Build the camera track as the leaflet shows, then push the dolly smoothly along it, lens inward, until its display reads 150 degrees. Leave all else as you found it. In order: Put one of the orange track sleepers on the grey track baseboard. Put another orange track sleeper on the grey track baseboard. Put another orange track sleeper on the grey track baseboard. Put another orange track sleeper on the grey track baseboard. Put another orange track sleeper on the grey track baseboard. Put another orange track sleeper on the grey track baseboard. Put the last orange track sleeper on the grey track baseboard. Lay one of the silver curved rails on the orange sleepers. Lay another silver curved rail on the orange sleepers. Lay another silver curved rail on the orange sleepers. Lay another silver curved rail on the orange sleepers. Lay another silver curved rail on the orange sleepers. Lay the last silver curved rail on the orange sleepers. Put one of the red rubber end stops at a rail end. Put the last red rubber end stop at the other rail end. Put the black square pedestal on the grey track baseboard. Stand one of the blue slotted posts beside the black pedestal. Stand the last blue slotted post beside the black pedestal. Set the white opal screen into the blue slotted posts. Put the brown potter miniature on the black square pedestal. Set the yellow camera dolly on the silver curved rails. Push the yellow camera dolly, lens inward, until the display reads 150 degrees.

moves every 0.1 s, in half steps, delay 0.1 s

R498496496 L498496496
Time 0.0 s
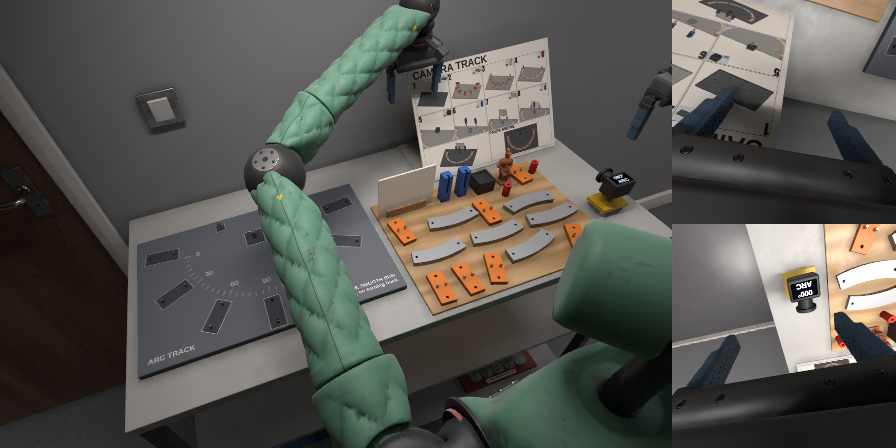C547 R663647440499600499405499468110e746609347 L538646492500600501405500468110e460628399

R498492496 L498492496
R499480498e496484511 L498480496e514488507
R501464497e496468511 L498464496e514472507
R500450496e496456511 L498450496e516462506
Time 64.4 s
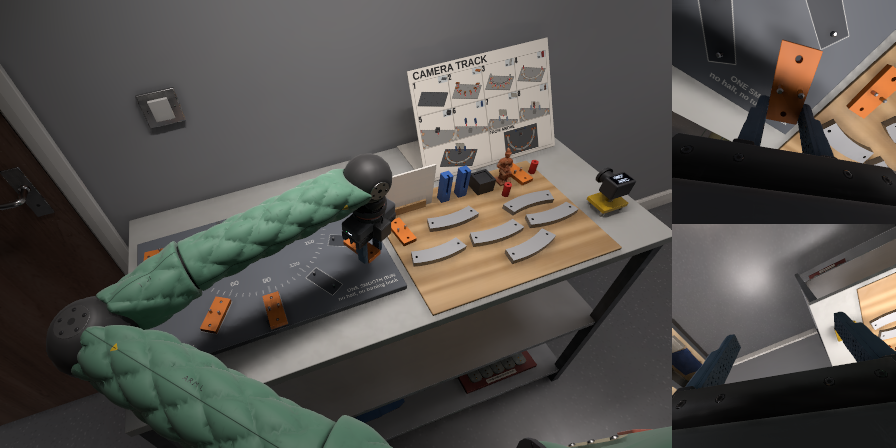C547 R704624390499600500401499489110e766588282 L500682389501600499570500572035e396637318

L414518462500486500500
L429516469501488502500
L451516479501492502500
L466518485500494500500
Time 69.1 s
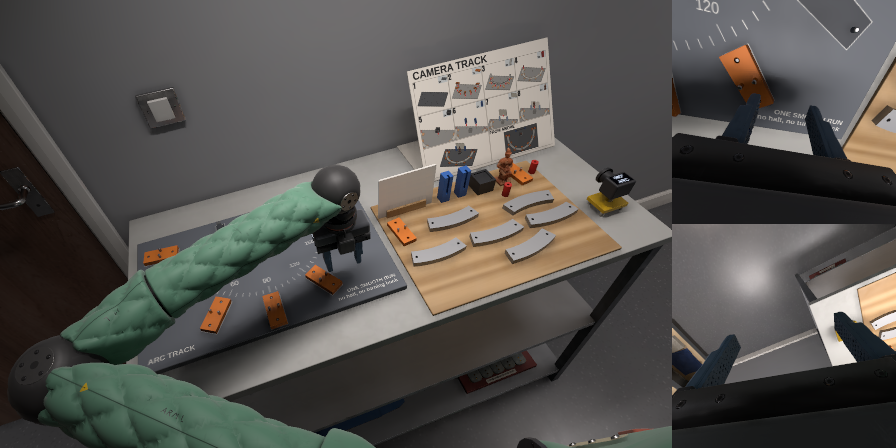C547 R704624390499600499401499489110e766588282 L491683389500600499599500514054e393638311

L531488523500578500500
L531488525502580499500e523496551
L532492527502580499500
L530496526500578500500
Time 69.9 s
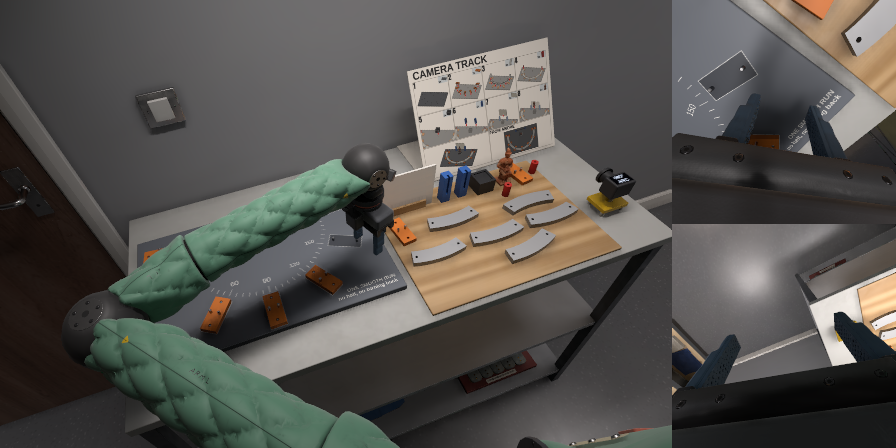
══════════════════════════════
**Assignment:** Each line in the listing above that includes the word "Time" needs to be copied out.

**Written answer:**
Time 0.0 s
Time 64.4 s
Time 69.1 s
Time 69.9 s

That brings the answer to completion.